1 files changed, 330 insertions, 49 deletions
diff --git a/lib/Target/R600/SIInstrInfo.cpp b/lib/Target/R600/SIInstrInfo.cpp
index ab2fe09..4a9e346 100644
--- a/lib/Target/R600/SIInstrInfo.cpp
+++ b/lib/Target/R600/SIInstrInfo.cpp
@@ -187,27 +187,45 @@ void SIInstrInfo::storeRegToStackSlot(MachineBasicBlock &MBB,
                                       int FrameIndex,
                                       const TargetRegisterClass *RC,
                                       const TargetRegisterInfo *TRI) const {
-  MachineRegisterInfo &MRI = MBB.getParent()->getRegInfo();
   SIMachineFunctionInfo *MFI = MBB.getParent()->getInfo<SIMachineFunctionInfo>();
   DebugLoc DL = MBB.findDebugLoc(MI);
   unsigned KillFlag = isKill ? RegState::Kill : 0;
+  MachineRegisterInfo &MRI = MBB.getParent()->getRegInfo();
 
   if (TRI->getCommonSubClass(RC, &AMDGPU::SGPR_32RegClass)) {
-    unsigned Lane = MFI->SpillTracker.getNextLane(MRI);
-    BuildMI(MBB, MI, DL, get(AMDGPU::V_WRITELANE_B32),
-            MFI->SpillTracker.LaneVGPR)
+    unsigned Lane = MFI->SpillTracker.reserveLanes(MRI, MBB.getParent());
+
+    BuildMI(MBB, MI, DL, get(AMDGPU::V_WRITELANE_B32), MFI->SpillTracker.LaneVGPR)

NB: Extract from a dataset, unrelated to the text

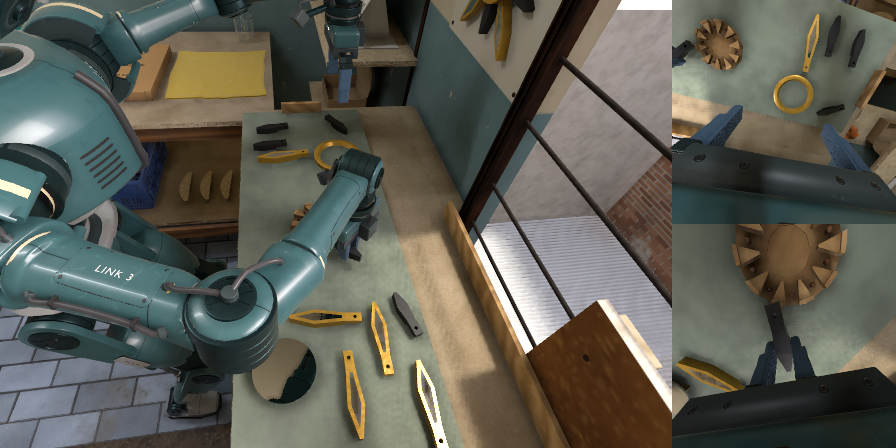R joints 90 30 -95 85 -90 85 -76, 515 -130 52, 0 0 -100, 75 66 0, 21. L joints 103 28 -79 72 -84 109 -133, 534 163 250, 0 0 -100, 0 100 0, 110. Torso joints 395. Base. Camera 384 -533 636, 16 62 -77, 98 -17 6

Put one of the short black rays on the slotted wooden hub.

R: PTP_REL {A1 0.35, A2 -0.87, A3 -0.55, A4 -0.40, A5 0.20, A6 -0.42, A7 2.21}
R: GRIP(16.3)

             .addReg(SrcReg, KillFlag)
             .addImm(Lane);
+    MFI->SpillTracker.addSpilledReg(FrameIndex, MFI->SpillTracker.LaneVGPR, Lane);
+  } else if (RI.isSGPRClass(RC)) {
+    // We are only allowed to create one new instruction when spilling
+    // registers, so we need to use pseudo instruction for vector
+    // registers.
+    //
+    // Reserve a spot in the spill tracker for each sub-register of
+    // the vector register.
+    unsigned NumSubRegs = RC->getSize() / 4;
+    unsigned FirstLane = MFI->SpillTracker.reserveLanes(MRI, MBB.getParent(),
+                                                        NumSubRegs);
     MFI->SpillTracker.addSpilledReg(FrameIndex, MFI->SpillTracker.LaneVGPR,
-                                    Lane);
-  } else {
-    for (unsigned i = 0, e = RC->getSize() / 4; i != e; ++i) {
-      unsigned SubReg = MRI.createVirtualRegister(&AMDGPU::SReg_32RegClass);
-      BuildMI(MBB, MI, MBB.findDebugLoc(MI), get(AMDGPU::COPY), SubReg)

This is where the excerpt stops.